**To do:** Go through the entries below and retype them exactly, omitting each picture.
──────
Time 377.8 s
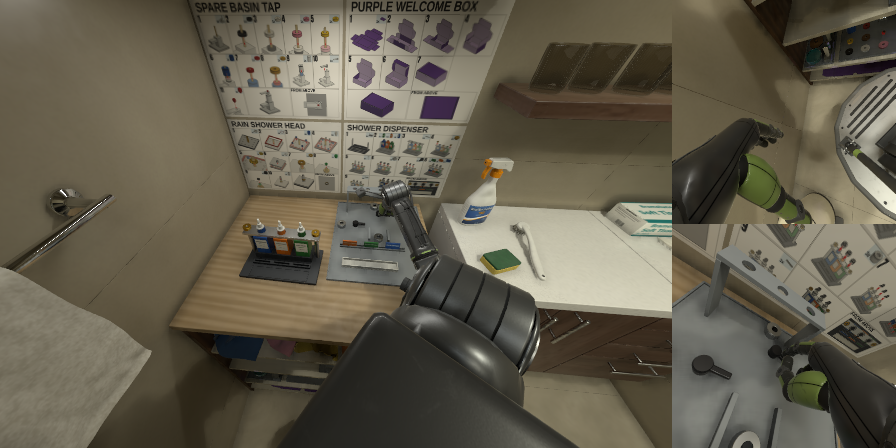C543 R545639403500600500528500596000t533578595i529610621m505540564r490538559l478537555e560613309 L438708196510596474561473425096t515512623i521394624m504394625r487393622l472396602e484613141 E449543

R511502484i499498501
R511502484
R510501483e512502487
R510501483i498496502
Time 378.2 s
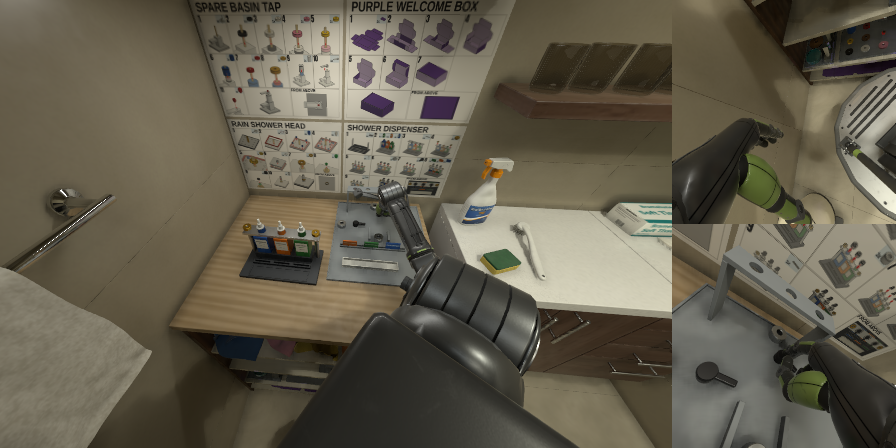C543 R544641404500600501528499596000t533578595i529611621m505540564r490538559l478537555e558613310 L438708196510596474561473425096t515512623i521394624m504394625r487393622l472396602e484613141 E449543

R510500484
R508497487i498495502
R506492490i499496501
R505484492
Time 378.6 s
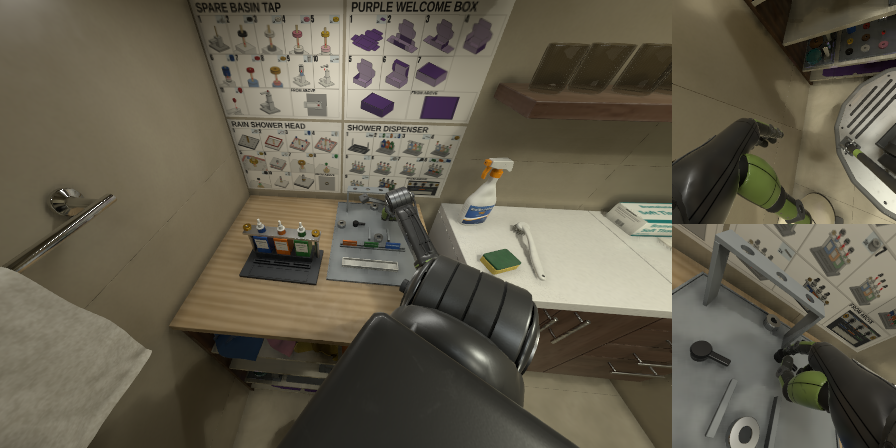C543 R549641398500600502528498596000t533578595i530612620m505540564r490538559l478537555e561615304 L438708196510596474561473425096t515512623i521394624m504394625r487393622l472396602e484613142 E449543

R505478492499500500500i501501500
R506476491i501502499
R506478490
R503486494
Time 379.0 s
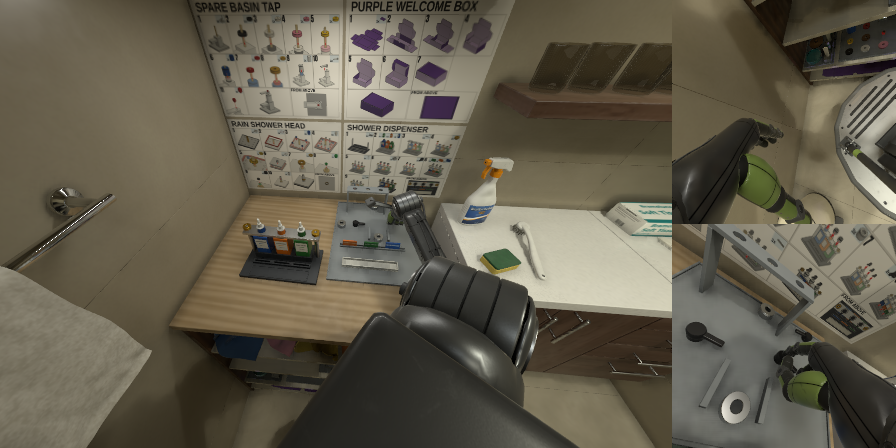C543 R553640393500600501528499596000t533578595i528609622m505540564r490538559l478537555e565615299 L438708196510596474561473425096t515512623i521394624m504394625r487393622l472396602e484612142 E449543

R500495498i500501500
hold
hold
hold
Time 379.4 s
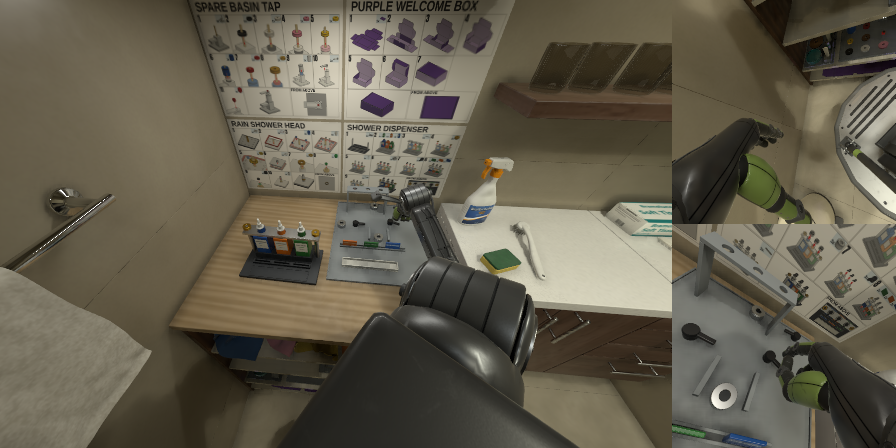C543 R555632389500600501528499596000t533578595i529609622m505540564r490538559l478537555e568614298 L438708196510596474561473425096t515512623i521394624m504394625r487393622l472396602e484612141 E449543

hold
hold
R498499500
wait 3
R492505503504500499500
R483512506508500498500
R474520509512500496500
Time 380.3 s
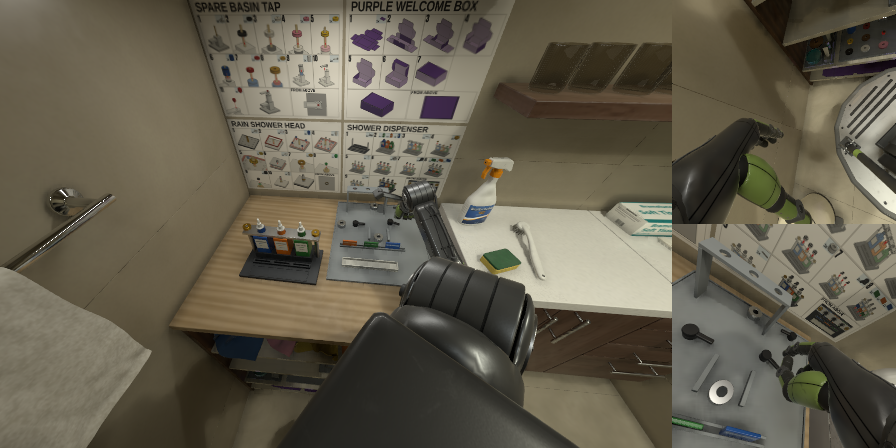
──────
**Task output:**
Time 377.8 s
C543 R545639403500600500528500596000t533578595i529610621m505540564r490538559l478537555e560613309 L438708196510596474561473425096t515512623i521394624m504394625r487393622l472396602e484613141 E449543

R511502484i499498501
R511502484
R510501483e512502487
R510501483i498496502
Time 378.2 s
C543 R544641404500600501528499596000t533578595i529611621m505540564r490538559l478537555e558613310 L438708196510596474561473425096t515512623i521394624m504394625r487393622l472396602e484613141 E449543

R510500484
R508497487i498495502
R506492490i499496501
R505484492
Time 378.6 s
C543 R549641398500600502528498596000t533578595i530612620m505540564r490538559l478537555e561615304 L438708196510596474561473425096t515512623i521394624m504394625r487393622l472396602e484613142 E449543

R505478492499500500500i501501500
R506476491i501502499
R506478490
R503486494
Time 379.0 s
C543 R553640393500600501528499596000t533578595i528609622m505540564r490538559l478537555e565615299 L438708196510596474561473425096t515512623i521394624m504394625r487393622l472396602e484612142 E449543

R500495498i500501500
hold
hold
hold
Time 379.4 s
C543 R555632389500600501528499596000t533578595i529609622m505540564r490538559l478537555e568614298 L438708196510596474561473425096t515512623i521394624m504394625r487393622l472396602e484612141 E449543

hold
hold
R498499500
wait 3
R492505503504500499500
R483512506508500498500
R474520509512500496500
Time 380.3 s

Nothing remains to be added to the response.